Cosmetics Registration in

USA

Regulatory Authority:

US Food and Drug Administration

Link for RA:

https://www.fda.gov/cosmetics

Local regulation:

U.S. Food, Drug, and Cosmetic Act (FD&C Act)

Who can register : 

  • Manufacturers
  • Distributors
  • Packers

Data to be communicated :

To complete Form 2512, the following information is required: 

  • Labeller information 
  • Information from the manufacturer
  • Information about the packer
  • Indicate whether the filed product is already available in the United States.
  • Information on the product
    • Select product category
    • Choose a product category.
    • Code of the product
    • Name of a brand or a specific product
    • Website for the product
    • Label photos should be uploaded.
  • Ingredient Information 
    • You have the option of entering a CAS/ VCRP code number or a common, everyday chemical name.
  • Authorised individual name

Process: 

Declaration of the Ingredients in Cosmetic Products (CPIS). 

A cosmetics manufacturer, packer, or distributor can submit a statement for each product commercially distributed in the United States. For each formulation, use a separate FDA 2512 form. (You’ll need Form FDA 2512 and Form FDA 2512a if you’re utilising printed documents.) The FDA assigns each formulation filed in the VCRP a CPIS number.

Making changes to a product’s formulation or discontinuing it. 
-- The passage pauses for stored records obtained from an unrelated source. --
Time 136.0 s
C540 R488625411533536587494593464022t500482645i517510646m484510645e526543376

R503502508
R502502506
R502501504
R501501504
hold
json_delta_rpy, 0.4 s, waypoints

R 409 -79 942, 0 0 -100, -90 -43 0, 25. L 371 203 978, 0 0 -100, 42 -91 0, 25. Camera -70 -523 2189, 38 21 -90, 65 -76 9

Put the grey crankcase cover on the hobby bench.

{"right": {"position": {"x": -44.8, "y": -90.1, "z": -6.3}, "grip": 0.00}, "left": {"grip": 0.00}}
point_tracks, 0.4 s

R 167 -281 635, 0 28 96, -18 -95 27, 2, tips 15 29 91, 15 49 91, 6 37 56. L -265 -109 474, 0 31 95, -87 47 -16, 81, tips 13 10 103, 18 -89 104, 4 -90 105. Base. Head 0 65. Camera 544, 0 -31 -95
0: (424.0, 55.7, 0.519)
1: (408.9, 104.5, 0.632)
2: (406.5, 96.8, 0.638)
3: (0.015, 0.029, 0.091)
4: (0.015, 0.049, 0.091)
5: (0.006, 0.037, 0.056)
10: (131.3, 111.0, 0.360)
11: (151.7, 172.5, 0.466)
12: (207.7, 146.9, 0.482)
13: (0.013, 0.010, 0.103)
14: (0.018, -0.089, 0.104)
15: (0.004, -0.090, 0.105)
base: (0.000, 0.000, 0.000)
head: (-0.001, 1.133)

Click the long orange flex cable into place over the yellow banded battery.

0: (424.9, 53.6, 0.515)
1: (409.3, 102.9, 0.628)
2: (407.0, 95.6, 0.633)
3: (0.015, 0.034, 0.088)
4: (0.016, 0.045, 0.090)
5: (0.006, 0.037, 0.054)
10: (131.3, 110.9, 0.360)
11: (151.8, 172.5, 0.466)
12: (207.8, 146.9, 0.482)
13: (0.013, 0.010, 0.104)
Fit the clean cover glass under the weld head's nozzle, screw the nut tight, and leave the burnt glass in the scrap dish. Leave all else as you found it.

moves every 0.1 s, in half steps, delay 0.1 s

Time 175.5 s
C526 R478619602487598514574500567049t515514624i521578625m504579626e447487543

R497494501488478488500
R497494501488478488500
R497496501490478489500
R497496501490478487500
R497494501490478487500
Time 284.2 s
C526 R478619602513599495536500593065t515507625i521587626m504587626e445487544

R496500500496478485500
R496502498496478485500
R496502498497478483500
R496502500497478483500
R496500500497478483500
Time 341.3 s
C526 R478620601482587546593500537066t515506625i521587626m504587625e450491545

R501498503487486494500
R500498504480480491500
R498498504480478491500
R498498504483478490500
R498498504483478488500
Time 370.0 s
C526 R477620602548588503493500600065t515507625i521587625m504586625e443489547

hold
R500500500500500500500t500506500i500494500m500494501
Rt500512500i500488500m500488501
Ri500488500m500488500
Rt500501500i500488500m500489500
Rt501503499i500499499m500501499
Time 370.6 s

Form FDA 2512 and continuation Form FDA 2512a can change or terminate a CPIS. Within 60 days of the product’s commercial distribution, changes to the brand name or ingredients must be submitted. You should stop using a CPIS within 180 days of learning about the end of retail distribution.

Timeframe and fees: 

Additional information:  

The FDA is responsible for cosmetic labelling under the Federal Food, Drug, and Cosmetic Act (FD&C Act) and the Fair Packaging and Labelling Act (FPLA). Pre-market approval of cosmetic product labelling is not possible since the FDA lacks the resources and authority required by law. The manufacturer and distributor must ensure that products are properly labelled. Failure to adhere to labelling regulations may result in a misbranded product. All information on the labels must be written in English.